Anyone who can surf the web knows white supremacists have a tendency to broadcast their views far and wide. As a social media community, the wolf packs may lack the tight organization and strategic command centers of organized crime or classic terrorist groups. But online, the wolf pack becomes real in the circulation and exchange of manifestos; the constant back and forth conversation reinforcing a sense of “us”; and the articulation of common language, where coded phrases like “high scores” mean lots and lots of killing. As virtual as these digital associations may be, they nonetheless effectively form real communities—common minds for the like-minded. Online sites must, thus, be taken seriously as the new venues where digital Klans gather, preparing for the next ride—even if they perform the actual ride alone.
Where critics need to focus instead is on sharpening the sense in which these online wolf packs can be said to be criminal communities like the Gambino or Lucchese crime families—communities who reveal their raison d’être in celebrating the latest shooting and/or their manifest intentions, as in the case of the El Paso shooter’s manifesto.
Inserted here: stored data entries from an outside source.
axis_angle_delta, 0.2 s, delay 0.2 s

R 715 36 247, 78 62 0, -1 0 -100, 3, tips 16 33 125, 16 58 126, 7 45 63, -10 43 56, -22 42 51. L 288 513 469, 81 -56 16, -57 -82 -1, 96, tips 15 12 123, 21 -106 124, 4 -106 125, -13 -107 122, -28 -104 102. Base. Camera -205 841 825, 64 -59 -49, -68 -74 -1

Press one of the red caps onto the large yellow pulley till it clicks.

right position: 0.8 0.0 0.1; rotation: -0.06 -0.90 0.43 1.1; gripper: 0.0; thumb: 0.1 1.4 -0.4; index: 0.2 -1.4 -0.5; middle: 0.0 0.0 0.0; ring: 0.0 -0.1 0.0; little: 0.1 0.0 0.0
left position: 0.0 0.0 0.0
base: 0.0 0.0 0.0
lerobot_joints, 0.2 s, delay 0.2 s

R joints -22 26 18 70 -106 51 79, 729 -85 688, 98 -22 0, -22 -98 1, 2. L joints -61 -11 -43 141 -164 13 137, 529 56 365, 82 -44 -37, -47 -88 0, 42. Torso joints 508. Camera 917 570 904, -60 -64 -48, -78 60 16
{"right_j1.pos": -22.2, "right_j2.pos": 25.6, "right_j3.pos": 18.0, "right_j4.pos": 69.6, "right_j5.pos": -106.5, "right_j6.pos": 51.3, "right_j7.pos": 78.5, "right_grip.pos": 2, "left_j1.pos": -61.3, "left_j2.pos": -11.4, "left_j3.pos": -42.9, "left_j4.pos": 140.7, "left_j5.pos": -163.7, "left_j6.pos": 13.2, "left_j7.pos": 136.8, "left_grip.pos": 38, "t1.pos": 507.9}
Remember, The Godfather was just an innocent purveyor of olive oil.
As delicate a matter as it may be, we need a way to bring the white supremacist wolf-packs under something reflecting as much legislative imagination as the RICO laws did when they were first passed as a novel way to address organized crime. This statute was designed to enable prosecution of those who assisted in or enabled a crime, but who did not actually commit the crime in question. The degree of assistance or membership in a criminal enterprise seems to range widely, including ordering the crime to be done, financing its performance, harboring its perpetrator, sharing similar purposes and methods, and so on.
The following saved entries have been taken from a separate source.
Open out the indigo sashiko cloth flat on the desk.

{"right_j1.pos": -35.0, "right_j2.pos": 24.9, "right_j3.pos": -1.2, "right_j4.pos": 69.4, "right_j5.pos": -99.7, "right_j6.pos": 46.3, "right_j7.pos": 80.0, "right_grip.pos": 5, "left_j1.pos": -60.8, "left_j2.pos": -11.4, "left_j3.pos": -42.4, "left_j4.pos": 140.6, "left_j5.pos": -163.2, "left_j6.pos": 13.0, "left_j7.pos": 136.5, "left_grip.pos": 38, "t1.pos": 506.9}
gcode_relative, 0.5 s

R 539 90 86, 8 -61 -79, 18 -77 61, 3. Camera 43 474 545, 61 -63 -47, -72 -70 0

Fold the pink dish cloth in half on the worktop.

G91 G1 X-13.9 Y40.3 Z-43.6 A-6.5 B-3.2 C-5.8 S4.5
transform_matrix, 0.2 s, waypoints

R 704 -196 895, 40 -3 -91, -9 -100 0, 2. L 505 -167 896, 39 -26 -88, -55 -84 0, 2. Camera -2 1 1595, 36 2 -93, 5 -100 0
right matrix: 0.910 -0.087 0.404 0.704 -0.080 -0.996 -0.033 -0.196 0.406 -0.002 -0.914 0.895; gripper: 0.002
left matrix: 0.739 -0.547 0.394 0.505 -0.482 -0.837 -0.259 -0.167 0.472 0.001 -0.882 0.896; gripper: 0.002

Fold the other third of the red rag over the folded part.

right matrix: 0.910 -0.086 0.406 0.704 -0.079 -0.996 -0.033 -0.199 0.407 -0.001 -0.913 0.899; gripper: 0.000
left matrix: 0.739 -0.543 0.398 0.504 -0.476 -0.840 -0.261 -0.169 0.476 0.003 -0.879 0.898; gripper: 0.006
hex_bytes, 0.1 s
The door would seem at least to be open a crack to the use, or adaptation, of RICO principles against communities that enabled the commission of crimes, like the El Paso murders, by means of social media. Here, legal creativity would be required in order to make a convincing case that the “wolf pack” virtual online community—as represented, say, in “8Chan” postings and such—were sufficiently robust to reveal a pattern of activity that would invoke RICO, or a updated version designed to address this new context.
In dealing with the “wolf pack,” there’s no need to transgress constitutionally guaranteed rights any more than the pursuit of the Mafia has. We know how to ferret out carefully concealed crimes without destroying the values we’re trying to safeguard. The key to successfully bringing these so-called “lone wolves” under the law requires us to grasp the reality of the criminal activities of these virtual communities and to see them for what they are: “wolf packs.” As G. Robert Blakey, who wrote the RICO statute, told the Washington Post‘s Katie Mettler, using RICO to investigate white extremist groups without violating the First Amendment wouldn’t be “easy,” but there’s “no excuse” not to try.